Pakistan Swears In Ishaq Dar As Finance Minister
Seasoned politician and chartered accountant Ishaq Dar took the oath as Pakistan's new finance minister on Wednesday, the prime minister's office said, as the country fights an economic crisis exacerbated by devastating floods.
It is Dar's fourth stint as finance minister, and he will have to deal with a balance of payment crisis, foreign reserves falling to barely one month of imports, the rupee tumbling to historic lows and inflation crossing 27%.
Dar, who currently holds a seat in the upper house of parliament, was given the job after his predecessor Miftah Ismail quit, the fifth holder of the post to leave in less than four years amid persistent economic turbulence.
Dar is known to favour intervention in currency markets to keep the rupee stable.
The rupee has been gaining firmly ahead of his appointment and Pakistan stocks also responded positively at the opening on Wednesday before he was sworn in.
The senior politician from the ruling party of Prime Minister Shehbaz Sharif flew to Islamabad on Monday night after ending five years in self-exile in London.
He had left Pakistan in 2017 leaving pending corruption cases, which he says were politically motivated.
An anti-graft court last week suspended his arrest warrants enabling him to get back without being held.
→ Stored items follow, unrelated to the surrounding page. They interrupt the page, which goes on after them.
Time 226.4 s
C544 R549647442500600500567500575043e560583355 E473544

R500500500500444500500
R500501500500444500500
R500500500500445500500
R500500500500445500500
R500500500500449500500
Analysts say Dar's main mandate is to arrest the rising inflation that was mainly the result of unpopular decisions his predecessor took to adhere to the preconditions by the International Monetary Fund (IMF), including rolling back power and fuel subsidies given by ousted prime minister Imran Khan in his last weeks in power.
The Sharif-led coalition government says it inherited a wrecked economy after Khan was ousted in a vote of no-confidence in April, a charge the former premier denies.
As the new government took over, the IMF's $6 billion bailout package agreed in 2019 was in the doldrums because of the lack of an agreed policy framework.
The IMF board last month approved the seventh and eighth reviews of the bailout programme, allowing for a release of over $1.1 billion.
The tranche, according to former finance minister Ismail, is likely to be enhanced after Pakistan's request to deal with the flood's economic losses, estimated to be around $30 billion.